I became Mrs. Queer Courageous, and ordered a manny/petty, removal of the unibrow, and waxing of various body parts. She suggested a shaving; without a pause, I succumbed to the suggestion. Motioning me to the dressing room, she helped me change into a body towel the size of a dish rag. Her perfumed body moved in close, and she pressed her tiny breasts against my back. I sensed her bra-less breasts, which peaked my naked nipples. The Asian indicated for me to remove my rings and watch. I hesitated, knowing of my hidden suicide scar. Turning away, I removed the items and put them away.
She led me to a warm footbath and motioned for me to sit. Placing my feet in comforting bubbly water smelling of roses, she cleansed my feet. The cutie applied hot wax mixed with honey on my upper lip and between my eyebrows. “Hurt,” she warned. With two expert yanks, she removed what Darwinian evolution hadn’t weeded out yet. Yes, it hurt.
While the wax was warm, she warmed my happy trail by liberally applying a thin layer. Without notice she yanked, without notice I yelped. “Sorry,” she said, and then giggled. I smiled and nodded, realizing I liked the small pain.
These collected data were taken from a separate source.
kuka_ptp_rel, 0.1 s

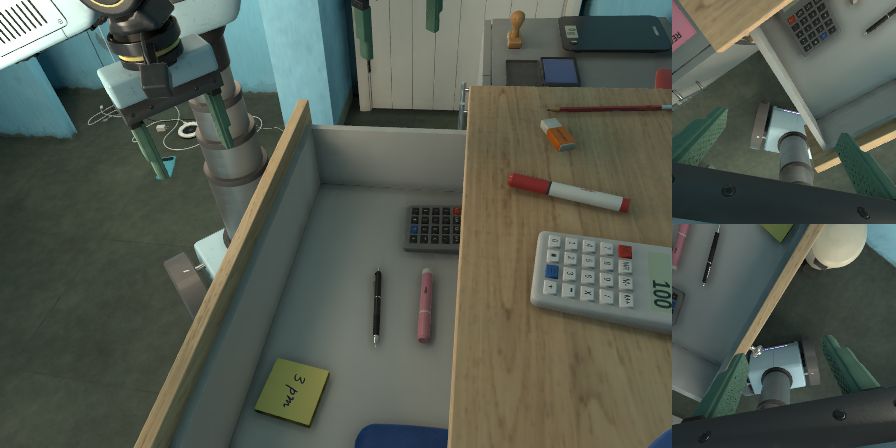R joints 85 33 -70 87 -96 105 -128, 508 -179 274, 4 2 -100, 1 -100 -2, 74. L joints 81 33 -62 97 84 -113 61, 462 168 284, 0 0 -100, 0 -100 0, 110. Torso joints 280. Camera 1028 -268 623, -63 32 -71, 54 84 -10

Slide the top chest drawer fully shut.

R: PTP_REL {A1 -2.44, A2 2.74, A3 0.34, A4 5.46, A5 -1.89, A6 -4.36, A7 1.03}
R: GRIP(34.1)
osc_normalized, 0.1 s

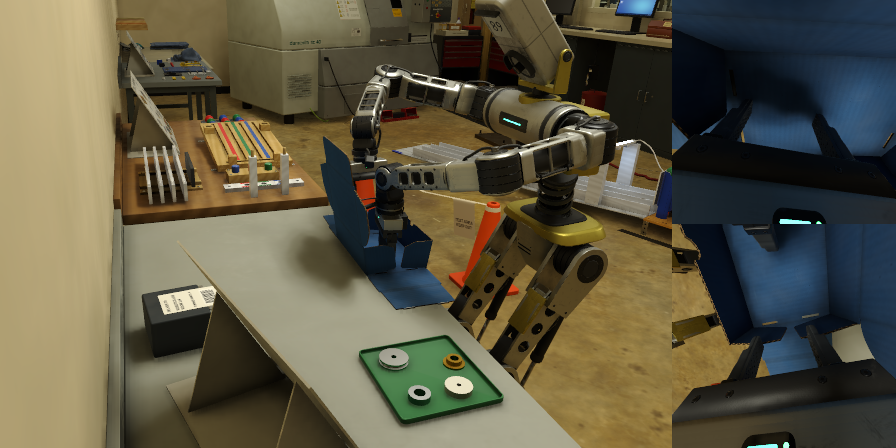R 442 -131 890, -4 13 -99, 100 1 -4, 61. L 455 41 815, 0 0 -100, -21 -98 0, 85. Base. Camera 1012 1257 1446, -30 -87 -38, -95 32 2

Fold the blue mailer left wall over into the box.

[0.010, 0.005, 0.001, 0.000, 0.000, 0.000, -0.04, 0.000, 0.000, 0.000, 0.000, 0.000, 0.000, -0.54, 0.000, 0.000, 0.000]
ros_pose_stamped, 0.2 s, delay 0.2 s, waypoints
The Asian spent time removing the calluses from the underside of my feet. She pursed her lips, working on a rough area. I half expected her to plug in a grinder before trimming my nails.
Cutting each nail with precision, she moved like a surgeon. I moaned like a ticklish teen. She noticed and found little niches on my footsies of funsies, purposely fluffing and fluttering. The girl finished my feet and rubbed in cooling cream. Her hands and the cream traveled up my thighs. Pulling my towel back to expose my upper thighs, she continued to apply the lotion while she staring at my reaction. I smiled; I giggled; I chortled. I took her hand and invited her upward.